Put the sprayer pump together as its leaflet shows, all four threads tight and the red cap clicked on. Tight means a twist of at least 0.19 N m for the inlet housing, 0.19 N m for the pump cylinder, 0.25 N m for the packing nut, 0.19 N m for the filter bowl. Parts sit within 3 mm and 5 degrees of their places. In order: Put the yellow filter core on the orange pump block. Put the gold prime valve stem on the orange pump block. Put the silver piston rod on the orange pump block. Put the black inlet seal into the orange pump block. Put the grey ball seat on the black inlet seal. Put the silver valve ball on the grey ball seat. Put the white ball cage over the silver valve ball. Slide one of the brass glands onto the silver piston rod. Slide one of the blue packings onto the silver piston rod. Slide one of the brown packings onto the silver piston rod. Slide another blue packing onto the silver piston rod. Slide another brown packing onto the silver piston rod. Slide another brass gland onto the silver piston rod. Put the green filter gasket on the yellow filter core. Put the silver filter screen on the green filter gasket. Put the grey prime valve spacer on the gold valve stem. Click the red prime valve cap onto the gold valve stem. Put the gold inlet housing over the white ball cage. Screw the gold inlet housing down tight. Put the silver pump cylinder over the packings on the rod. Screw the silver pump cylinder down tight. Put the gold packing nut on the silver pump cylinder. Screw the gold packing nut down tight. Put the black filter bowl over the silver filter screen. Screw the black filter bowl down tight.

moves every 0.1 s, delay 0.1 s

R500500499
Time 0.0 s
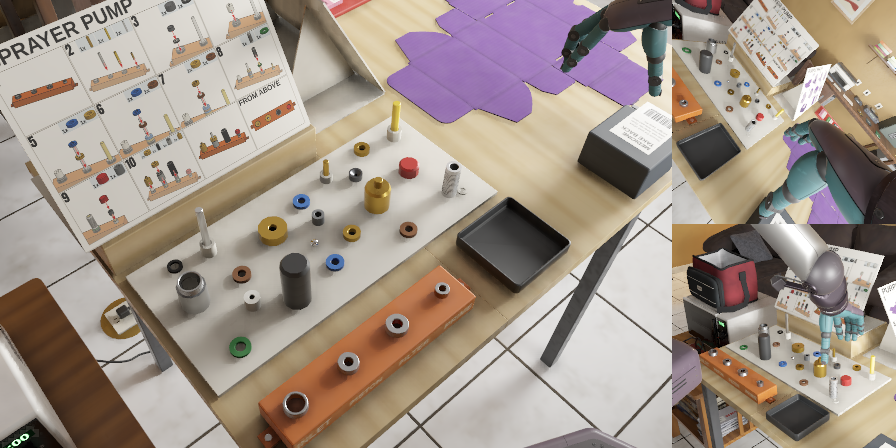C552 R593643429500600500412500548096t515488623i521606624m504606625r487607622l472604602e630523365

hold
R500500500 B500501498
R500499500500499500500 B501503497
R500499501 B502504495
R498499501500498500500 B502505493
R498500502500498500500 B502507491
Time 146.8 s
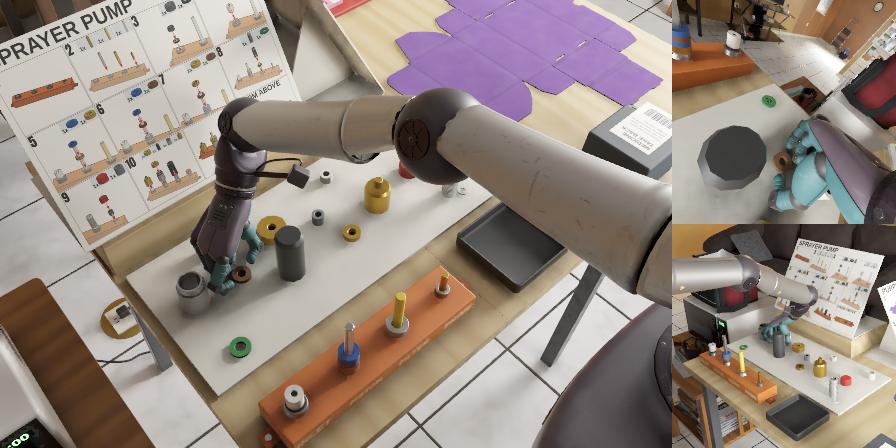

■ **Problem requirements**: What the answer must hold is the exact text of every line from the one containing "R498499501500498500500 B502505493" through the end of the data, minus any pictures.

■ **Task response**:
R498499501500498500500 B502505493
R498500502500498500500 B502507491
Time 146.8 s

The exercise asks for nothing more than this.